The ArfGAP paxillin kinase linker (PKL)/G protein-coupled receptor kinase-interacting protein (GIT)2 has been implicated in regulating cell spreading and motility through its transient recruitment of the p21-activated kinase (PAK) to focal adhesions. The Nck-PAK-PIX-PKL protein complex is recruited to focal adhesions by paxillin upon integrin engagement and Rac activation. In this report, we identify tyrosine-phosphorylated PKL as a protein that associates with the SH3-SH2 adaptor Nck, in a Src-dependent manner, after cell adhesion to fibronectin. Both cell adhesion and Rac activation stimulated PKL tyrosine phosphorylation. PKL is phosphorylated on tyrosine residues 286/392/592 by Src and/or FAK and these sites are required for PKL localization to focal adhesions and for paxillin binding. The absence of either FAK or Src-family kinases prevents PKL phosphorylation and suppresses localization of PKL but not GIT1 to focal adhesions after Rac activation. Expression of an activated FAK mutant in the absence of Src-family kinases partially restores PKL localization, suggesting that Src activation of FAK is required for PKL phosphorylation and localization. Overexpression of the nonphosphorylated GFP-PKL Triple YF mutant stimulates cell spreading and protrusiveness, similar to overexpression of a paxillin mutant that does not bind PKL, suggesting that failure to recruit PKL to focal adhesions interferes with normal cell spreading and motility.
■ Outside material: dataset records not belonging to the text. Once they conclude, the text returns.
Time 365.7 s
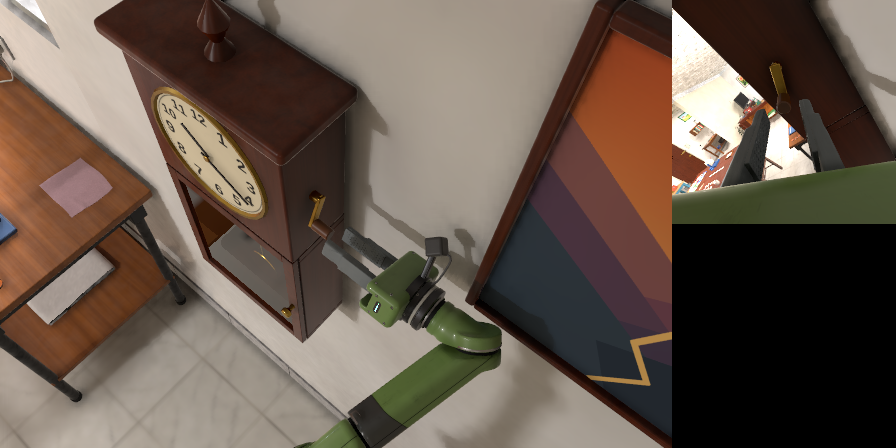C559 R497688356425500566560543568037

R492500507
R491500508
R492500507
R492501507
Hic-5 regulates fibrillar adhesion formation to control tumor extracellular matrix remodeling through interaction with tensin1.

The linearization of the stromal extracellular matrix (ECM) by cancer-associated fibroblasts (CAFs) facilitates tumor cell growth and metastasis. However, the mechanism by which the ECM is remodeled is not fully understood. Hic-5 (TGFß1i1), a focal adhesion scaffold protein, has previously been reported to be crucial for stromal ECM deposition and remodeling in vivo. Herein we show that CAFs lacking Hic-5 exhibit a significant reduction in the ability to form fibrillar adhesions, a specialized form of focal adhesion that promote fibronectin fibrillogenesis. Hic-5 was found to promote fibrillar adhesion formation through a newly characterized interaction with tensin1. Furthermore, Src-dependent phosphorylation of Hic-5 facilitated the interaction with tensin1 to prevent ß1 integrin internalization and trafficking to the lysosome. The interaction between Hic-5 and tensin1 was mechanosensitive, promoting fibrillar adhesion formation and fibronectin fibrillogenesis in a rigidity-dependent fashion. Importantly, this Src-dependent mechanism was conserved in three-dimensional (3D) ECM environments. Immunohistochemistry of tensin1 showed enrichment in CAFs in vivo, which was abrogated upon deletion of Hic-5. Interestingly, elevated Hic-5 expression correlates with reduced distant metastasis-free survival in patients with basal-like, HER2+ and grade 3 tumors. Thus, we have identified Hic-5 as a crucial regulator of ECM remodeling in CAFs by promoting fibrillar adhesion formation through a novel interaction with tensin1.